- Known for: Human Rights Activism
- Title: Former director for the Centre for Human Rights and Rehabilitation

= Undule Mwakasungula =

Malawian human rights activist

Undule Mwakasungula is a retired human rights activist in Malawi. As an activist, he served as the chairperson for the Human Rights Consultative Committee (HRCC). He is also the former director for the Centre for Human Rights and Rehabilitation (HCRR), a network of Church Institutions, Human Rights NGOs and the Law Society of Malawi that serves to work together in areas of human rights, advocacy and information sharing. HRCC and Mwakasungula was one of the primary organizers of the July 20th, 2011 Malawian protests. He has been a critical opponent of the Bingu wa Mutharika administration, likening it to Robert Mugabe's Administration of Zimbabwe, "We are almost Zimbabwe, both in the economy and in political governance."

==Malawi Protests==
Mwakasungula has mentioned that he was arrested and detained in Lilongwe on the day of the protests and later released.
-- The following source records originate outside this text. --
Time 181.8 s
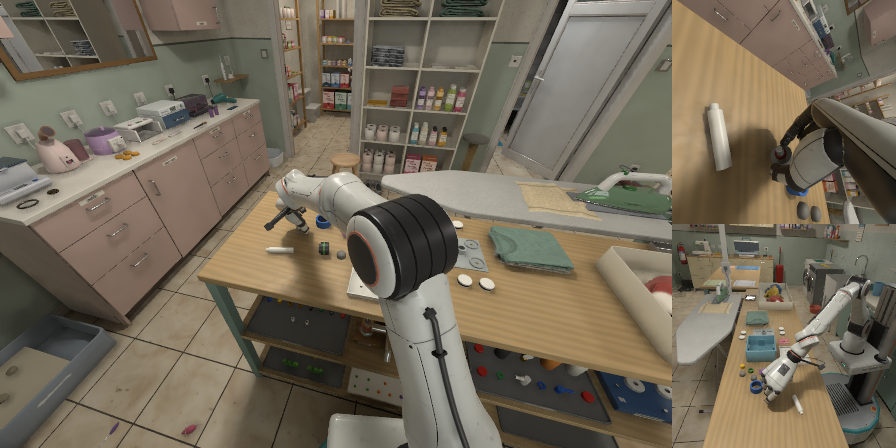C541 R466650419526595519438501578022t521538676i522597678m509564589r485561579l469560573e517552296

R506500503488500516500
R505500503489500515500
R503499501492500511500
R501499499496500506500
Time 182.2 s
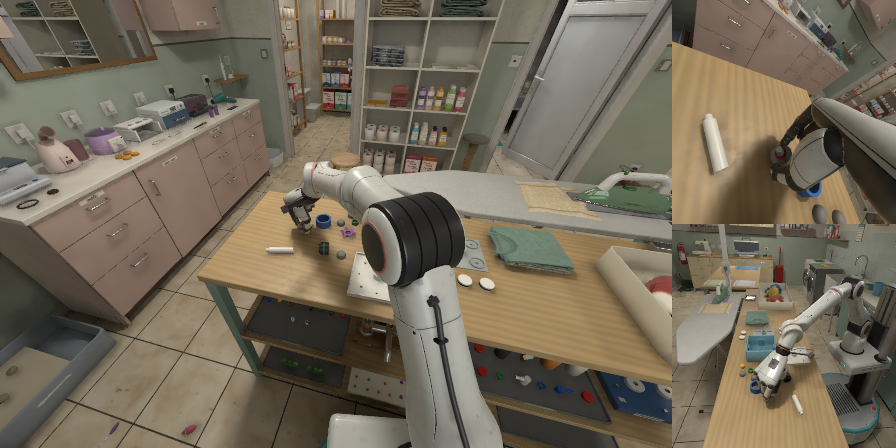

He went into hiding briefly after the July 20, 2011 protests in Malawi. He has been acting as a spokesperson for the protest leaders and announced the postponement of the August 17th protests.

==Gay rights activism==
He has come under criticism by anti-gay civil society groups in Malawi due to his defense of gay and lesbians in Malawi and being outspoken against the criminalization of homosexuality.